L’Empreinte du renard, de Moussa Konaté

L’Empreinte du renard – meurtres en pays dogon, polar de Moussa Konaté : un voyage sous les cieux chauffés à blanc du Nord malien, au pays des masques sacrés et des prédictions, lues par les devins, dans le sable foulé par les renards.

« Le Hogon [chef spirituel dogon, Ndr] hocha la tête, les yeux fixés au sol.

- Quand nous, les Dogonos, nous sommes venus nous installer ici il y a plus de sept cents ans, c’était parce que nous étions un peuple farouche, fier et jaloux de sa liberté. Nous sommes venus du grand Mandé [vaste région de l’Afrique de l’Ouest, désormais à cheval sur plusieurs pays, où était établi l’Empire mandingue entre les XIIIe et XVIIe siècles, Ndr], sans armes ni richesses. Nous n’avions que notre foi. Depuis, ici, nous nous sommes mis sous la protection de notre dieu Amma. Tout ce qui est sur notre terre et sous notre terre n’existe que par la volonté d’Amma. Amma seul a réponse à tout. Notre premier ancêtre, Lèbè, nous a apporté la mort, certes, mais il nous a donné aussi la mission de veiller sur l’héritage commun. C’est pourquoi chaque Dogono, où qu’il se trouve, doit se dire qu’il a pour mission de veiller sur l’héritage de l’ancêtre, sinon il cesse d’être un Dogono. » (page 220)

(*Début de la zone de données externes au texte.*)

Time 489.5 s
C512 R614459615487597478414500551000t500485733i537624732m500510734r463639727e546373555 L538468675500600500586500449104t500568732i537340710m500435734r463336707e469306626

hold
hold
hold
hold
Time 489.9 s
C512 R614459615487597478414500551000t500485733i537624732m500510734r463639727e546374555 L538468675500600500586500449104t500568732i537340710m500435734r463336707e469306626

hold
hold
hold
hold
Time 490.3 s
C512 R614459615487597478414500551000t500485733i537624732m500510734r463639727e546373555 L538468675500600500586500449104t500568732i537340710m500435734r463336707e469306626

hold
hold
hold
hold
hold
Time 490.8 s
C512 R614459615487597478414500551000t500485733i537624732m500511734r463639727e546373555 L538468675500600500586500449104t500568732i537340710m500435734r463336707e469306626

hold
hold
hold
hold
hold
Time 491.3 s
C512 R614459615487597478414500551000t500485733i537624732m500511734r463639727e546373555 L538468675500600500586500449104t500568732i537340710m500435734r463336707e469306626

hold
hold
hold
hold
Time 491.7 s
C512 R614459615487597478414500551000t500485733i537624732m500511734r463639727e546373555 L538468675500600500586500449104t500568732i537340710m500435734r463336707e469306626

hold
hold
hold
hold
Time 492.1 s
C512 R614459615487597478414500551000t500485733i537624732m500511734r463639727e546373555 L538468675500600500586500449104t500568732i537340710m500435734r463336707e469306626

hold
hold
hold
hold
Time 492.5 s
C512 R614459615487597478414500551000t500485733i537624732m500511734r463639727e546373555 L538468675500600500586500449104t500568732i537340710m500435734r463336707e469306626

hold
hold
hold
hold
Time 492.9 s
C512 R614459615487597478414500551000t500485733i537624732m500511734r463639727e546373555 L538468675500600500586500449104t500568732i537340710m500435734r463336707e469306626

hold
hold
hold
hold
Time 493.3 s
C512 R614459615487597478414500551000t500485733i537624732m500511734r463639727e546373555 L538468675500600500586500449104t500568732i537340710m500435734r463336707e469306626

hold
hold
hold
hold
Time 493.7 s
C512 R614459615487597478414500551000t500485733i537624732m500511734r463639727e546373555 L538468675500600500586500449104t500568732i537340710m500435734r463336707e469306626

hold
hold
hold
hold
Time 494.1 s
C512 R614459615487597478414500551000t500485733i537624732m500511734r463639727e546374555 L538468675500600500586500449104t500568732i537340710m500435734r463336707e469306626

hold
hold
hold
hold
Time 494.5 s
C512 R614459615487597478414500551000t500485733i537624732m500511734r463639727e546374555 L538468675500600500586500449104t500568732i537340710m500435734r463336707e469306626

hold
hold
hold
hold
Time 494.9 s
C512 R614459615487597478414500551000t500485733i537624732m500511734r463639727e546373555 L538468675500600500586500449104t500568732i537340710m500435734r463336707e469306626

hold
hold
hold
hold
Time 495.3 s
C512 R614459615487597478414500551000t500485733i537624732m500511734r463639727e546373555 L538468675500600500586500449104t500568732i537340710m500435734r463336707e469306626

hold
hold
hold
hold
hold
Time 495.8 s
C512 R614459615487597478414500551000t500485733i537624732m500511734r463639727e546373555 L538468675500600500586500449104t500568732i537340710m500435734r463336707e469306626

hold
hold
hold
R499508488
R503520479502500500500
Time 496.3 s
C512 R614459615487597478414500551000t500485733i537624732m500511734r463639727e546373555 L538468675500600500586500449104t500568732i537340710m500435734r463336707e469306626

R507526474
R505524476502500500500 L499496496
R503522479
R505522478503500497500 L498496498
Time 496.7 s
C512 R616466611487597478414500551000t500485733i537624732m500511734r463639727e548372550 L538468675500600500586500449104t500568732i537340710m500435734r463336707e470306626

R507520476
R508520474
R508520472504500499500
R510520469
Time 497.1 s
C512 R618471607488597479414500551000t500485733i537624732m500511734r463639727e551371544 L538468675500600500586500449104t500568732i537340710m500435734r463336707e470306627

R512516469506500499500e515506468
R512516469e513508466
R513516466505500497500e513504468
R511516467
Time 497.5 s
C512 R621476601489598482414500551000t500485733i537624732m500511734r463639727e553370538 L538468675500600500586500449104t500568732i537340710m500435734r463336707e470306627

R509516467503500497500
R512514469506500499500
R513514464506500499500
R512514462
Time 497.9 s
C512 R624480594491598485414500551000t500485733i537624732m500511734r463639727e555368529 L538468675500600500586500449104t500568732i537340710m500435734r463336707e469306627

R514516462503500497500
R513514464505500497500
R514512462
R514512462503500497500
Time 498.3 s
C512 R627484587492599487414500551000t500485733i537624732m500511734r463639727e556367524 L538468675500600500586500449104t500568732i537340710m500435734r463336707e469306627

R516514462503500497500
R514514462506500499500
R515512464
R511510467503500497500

IN_l-empreinte-du-renard-de-moussa-konateCommissaire à Bamako, au Mali, Habib se voit confier une enquête qui va le mener, lui et l’inspecteur Sosso, au cœur du Pays dogon*. Dans un village montagnard du très aride Nord malien, des meurtres ont lieu. Les cadavres étrangement boursouflés, d’élus notamment, ont été retrouvés. Les villageois obéissant plus volontiers à leurs chefs traditionnels plutôt qu’aux fonctionnaires de police (institution à la réputation assez déplorable), l’enquête patine. Habib va devoir penser comme un Dogon, comprendre leur cosmogonie originale, leurs croyances et leur façon de s’organiser pour mener à bien cette délicate mission.

Moussa Konaté décrit ce conflit culturel entre la modernité post-coloniale (qui n’apporte pas que des bienfaits, loin s’en faut) et les modes de vie ancrés dans un passé qui, lui, plonge ses racines dans un monde aux pratiques mystérieuses, empreintes de sorcellerie et de liens tribaux puissants, intransigeants, qui valorisent la survie de la communauté face aux intérêts individualistes vénaux.

NB : Que celles et ceux qui ont la phobie des serpents soient averti·e·s, ce livre ne leur conviendra guère. Pour les autres, allez-y gaiement et que la force du cobra soit avec vous !

* La Ville de Rennes entretient un jumelage avec le Plateau Dogon depuis 1985.

L’Empreinte du renard – meurtres en pays dogon – Polar de Moussa Konaté – Fayard, 2006 – Points 288 pages, 7 €.